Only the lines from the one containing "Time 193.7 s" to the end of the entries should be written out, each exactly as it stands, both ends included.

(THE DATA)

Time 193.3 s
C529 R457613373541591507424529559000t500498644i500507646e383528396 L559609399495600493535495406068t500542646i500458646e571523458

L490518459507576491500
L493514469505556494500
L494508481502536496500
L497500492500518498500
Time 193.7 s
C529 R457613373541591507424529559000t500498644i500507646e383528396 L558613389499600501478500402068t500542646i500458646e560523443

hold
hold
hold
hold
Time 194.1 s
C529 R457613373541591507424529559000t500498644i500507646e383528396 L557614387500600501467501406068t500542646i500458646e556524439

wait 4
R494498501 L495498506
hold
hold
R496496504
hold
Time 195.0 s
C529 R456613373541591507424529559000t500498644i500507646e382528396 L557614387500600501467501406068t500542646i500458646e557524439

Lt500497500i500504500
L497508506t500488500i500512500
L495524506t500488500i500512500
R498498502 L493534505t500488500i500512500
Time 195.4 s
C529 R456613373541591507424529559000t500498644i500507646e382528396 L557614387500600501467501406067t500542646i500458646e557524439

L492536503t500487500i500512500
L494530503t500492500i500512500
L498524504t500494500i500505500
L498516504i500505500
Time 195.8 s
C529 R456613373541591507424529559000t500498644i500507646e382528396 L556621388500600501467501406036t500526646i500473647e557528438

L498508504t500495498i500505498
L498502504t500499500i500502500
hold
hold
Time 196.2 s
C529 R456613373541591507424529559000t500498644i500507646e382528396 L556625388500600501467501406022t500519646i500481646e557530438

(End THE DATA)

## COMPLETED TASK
Time 193.7 s
C529 R457613373541591507424529559000t500498644i500507646e383528396 L558613389499600501478500402068t500542646i500458646e560523443

hold
hold
hold
hold
Time 194.1 s
C529 R457613373541591507424529559000t500498644i500507646e383528396 L557614387500600501467501406068t500542646i500458646e556524439

wait 4
R494498501 L495498506
hold
hold
R496496504
hold
Time 195.0 s
C529 R456613373541591507424529559000t500498644i500507646e382528396 L557614387500600501467501406068t500542646i500458646e557524439

Lt500497500i500504500
L497508506t500488500i500512500
L495524506t500488500i500512500
R498498502 L493534505t500488500i500512500
Time 195.4 s
C529 R456613373541591507424529559000t500498644i500507646e382528396 L557614387500600501467501406067t500542646i500458646e557524439

L492536503t500487500i500512500
L494530503t500492500i500512500
L498524504t500494500i500505500
L498516504i500505500
Time 195.8 s
C529 R456613373541591507424529559000t500498644i500507646e382528396 L556621388500600501467501406036t500526646i500473647e557528438

L498508504t500495498i500505498
L498502504t500499500i500502500
hold
hold
Time 196.2 s
C529 R456613373541591507424529559000t500498644i500507646e382528396 L556625388500600501467501406022t500519646i500481646e557530438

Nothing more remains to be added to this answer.